Михаил - Леколь
Я ни разу раньше не слышала, чтобы Михаил говорил. У него был низкий и старый голос, немного усталый, немного скрипучий.
– Прости, я должна была сделать тебе ногу получше!
У меня на глазах выступили слёзы. Миша снисходительно вздохнул.
– Нет, это хороший протез, – возразил он. – Но я уже старый, и не могу тебя защищать.
Я в панике обернулась: монстр наблюдал за нами, нетерпеливо водя хвостом и истекая чёрной слюной. Кажется, он готов был в любую секунду напасть снова, если бы был уверен, что медведь больше не встанет.
– Что же нам делать, Мишенька?..
– Ты уже взрослая, – ответил Михаил; его единственный глаз будто бы улыбался. – Ты сама можешь знать, что делать.
Правильно. Я аккуратно погладила Мишин широкий нос; медведь закрыл глаза и свернулся, положив голову на лапы. Затем я поднялась на ноги.
В груди монстра что-то зарокотало, когда он увидел, что я поднялась. Покачивая большой белой головой и жадно втягивая воздух, существо приближалось ко мне. Я тоже сделала несколько шагов вперёд, и, когда я приблизилась сама, чудовище озадаченно блеснуло огоньками в глазницах.
Я где-то читала, что животных нужно гладить, поднося руку снизу их морды, а не сверху. Если поднести сверху, они могут воспринять это как угрозу. Поэтому я протянула вперёд открытую ладонь так, чтобы крыса могла её видеть. Крыса не шевелилась, принюхиваясь ко мне так, будто видит меня в первый раз. Я приблизилась ещё и коснулась прохладного костистого подбородка. В этот момент я могла бы лишиться руки, но монстра будто бы парализовало. Мне было ужасно страшно, но я продолжала смотреть в сияющие глазницы, не отводила взгляд.
И то, что я в них увидела…
Весь мой ужас, и весь мой стыд, и весь мой страх. Свой каждый раз, когда не решалась что-то сделать. Свой каждый раз, когда боялась, что посмеются, что назовут глупой, что посчитают неумёхой. Свой каждый раз, когда кого-то подвела. Свой каждый раз, кода чувствовала себя маленькой, слабой, униженной. Своё каждое услышанное «ты ничего не можешь», «ты всё испортила», «это ты виновата», «могла бы и лучше».
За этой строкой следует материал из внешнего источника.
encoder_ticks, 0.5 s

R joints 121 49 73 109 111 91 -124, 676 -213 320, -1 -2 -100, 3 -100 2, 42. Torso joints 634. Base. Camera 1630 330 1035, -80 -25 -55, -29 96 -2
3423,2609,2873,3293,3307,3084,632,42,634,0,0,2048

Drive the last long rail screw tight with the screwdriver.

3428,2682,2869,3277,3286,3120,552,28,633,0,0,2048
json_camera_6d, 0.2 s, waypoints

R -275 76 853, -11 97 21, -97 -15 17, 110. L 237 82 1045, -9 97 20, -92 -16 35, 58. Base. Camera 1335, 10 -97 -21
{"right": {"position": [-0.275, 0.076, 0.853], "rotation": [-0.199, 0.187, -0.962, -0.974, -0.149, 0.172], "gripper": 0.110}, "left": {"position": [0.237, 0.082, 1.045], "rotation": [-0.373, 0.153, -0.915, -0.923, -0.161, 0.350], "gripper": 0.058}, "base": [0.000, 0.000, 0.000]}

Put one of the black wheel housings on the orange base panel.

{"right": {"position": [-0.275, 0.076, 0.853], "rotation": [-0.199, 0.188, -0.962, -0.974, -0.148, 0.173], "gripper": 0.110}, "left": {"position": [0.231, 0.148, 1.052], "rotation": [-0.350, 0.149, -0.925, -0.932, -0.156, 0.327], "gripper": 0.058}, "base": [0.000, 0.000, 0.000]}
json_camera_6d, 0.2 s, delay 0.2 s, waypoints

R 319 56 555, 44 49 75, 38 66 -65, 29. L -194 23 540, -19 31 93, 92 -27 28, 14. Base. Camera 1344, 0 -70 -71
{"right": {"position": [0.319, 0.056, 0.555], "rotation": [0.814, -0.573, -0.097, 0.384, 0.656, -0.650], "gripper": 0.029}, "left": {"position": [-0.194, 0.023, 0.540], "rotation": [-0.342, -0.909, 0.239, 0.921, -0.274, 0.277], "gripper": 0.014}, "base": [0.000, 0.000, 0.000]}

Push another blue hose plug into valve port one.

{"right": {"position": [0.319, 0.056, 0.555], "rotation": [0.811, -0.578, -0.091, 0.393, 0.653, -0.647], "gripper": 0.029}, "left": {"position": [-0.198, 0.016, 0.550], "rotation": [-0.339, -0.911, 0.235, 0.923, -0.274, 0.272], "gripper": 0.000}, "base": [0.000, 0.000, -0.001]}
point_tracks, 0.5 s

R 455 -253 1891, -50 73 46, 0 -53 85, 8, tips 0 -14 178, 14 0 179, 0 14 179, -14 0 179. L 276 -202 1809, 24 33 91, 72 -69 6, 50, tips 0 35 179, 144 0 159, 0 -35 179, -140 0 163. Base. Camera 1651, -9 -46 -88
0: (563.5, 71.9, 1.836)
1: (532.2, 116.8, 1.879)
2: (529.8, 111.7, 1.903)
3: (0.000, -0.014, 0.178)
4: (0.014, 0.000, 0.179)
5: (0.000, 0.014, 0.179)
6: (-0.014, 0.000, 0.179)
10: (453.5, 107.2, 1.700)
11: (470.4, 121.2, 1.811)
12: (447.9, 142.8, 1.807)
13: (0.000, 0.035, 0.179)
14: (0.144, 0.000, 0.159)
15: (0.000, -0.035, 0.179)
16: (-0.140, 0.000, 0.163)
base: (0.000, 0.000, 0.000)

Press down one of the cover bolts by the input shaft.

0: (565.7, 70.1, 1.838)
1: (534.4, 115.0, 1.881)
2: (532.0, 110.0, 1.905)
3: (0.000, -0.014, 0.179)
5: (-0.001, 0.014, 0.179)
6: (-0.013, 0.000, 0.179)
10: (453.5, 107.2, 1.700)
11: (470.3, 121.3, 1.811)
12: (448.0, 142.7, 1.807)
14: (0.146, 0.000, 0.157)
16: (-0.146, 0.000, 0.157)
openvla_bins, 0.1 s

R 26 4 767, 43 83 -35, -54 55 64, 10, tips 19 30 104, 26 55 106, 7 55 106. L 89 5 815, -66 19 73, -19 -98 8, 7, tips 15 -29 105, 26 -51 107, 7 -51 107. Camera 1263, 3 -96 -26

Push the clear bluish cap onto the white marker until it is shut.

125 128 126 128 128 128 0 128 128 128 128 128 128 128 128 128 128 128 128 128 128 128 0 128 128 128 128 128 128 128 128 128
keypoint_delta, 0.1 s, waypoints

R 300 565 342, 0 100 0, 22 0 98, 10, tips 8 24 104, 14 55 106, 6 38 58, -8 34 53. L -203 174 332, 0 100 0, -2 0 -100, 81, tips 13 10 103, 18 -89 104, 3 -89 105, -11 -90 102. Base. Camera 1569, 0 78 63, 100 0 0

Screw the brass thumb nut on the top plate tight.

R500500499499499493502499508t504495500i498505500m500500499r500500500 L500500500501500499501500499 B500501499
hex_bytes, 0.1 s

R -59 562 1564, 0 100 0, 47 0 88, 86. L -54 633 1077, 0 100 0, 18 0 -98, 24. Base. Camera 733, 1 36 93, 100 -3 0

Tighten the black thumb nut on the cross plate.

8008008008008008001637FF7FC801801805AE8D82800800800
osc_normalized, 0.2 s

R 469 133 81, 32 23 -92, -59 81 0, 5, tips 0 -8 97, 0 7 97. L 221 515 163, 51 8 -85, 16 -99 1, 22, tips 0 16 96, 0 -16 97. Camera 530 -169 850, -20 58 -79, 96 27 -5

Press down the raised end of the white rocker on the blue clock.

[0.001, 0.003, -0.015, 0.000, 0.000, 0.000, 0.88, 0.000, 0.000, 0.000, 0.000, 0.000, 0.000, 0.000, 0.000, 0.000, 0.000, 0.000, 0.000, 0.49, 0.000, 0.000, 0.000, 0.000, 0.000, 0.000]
Свой каждый раз, когда осуждали, когда кричали, когда разрывали в клочья. Своё каждое «да кому ты такая нужна», и своё каждое «замолчи, утихни, умри».
Мы с моим страхом смотрели друг на друга. Мы прижались друг к другу лбами, и я погладила лысый белый лоб крысы. Я увидела, что из пустых сияющих глазниц её текут чёрные-чёрные слёзы. Мы оплакивали того ребёнка, который потерял детство, потому что всегда чего-то боялся.
С каждой слезинкой тьма в крысином брюхе и под рёбрами медленно таяла. Таяла и растекалась в ночи, унося прочь и прочь каждую боль, каждую колючку и иголочку, которую в меня втыкал мой страх. Медленно-медленно голова под моей рукой становилась меньше и меньше, пока скелетик крысы не стал таким, какой, вообще-то, и положено быть крысе. Теперь чудовище было вовсе не страшным и помещалось у меня в ладонях. Я понесла его в руках и показала Михаилу. Он был жив, но просто дремал, наблюдая за мной приоткрытым глазом.
Довольно заворчав, медведь снова закрыл глаза; кровь из уха у него перестала течь. Я села на пол и прилегла спиной на меховой живот медведя, аккуратно положив на колени крысу. Крыса тоже расслабленно свернулась в клубочек и улеглась.
Так мы и уснули.
Утром я чувствовала себя уставшей. Оглядев комнату при свете, я не обнаружила никаких следов ночной битвы. Только мишка упал с кровати и лежал на полу. Выглядел он как-то более потрёпанно, чем обычно. Я точно заберу его, когда поеду домой.
И спрошу у мужа, может, он будет не против, если мы купим крысу.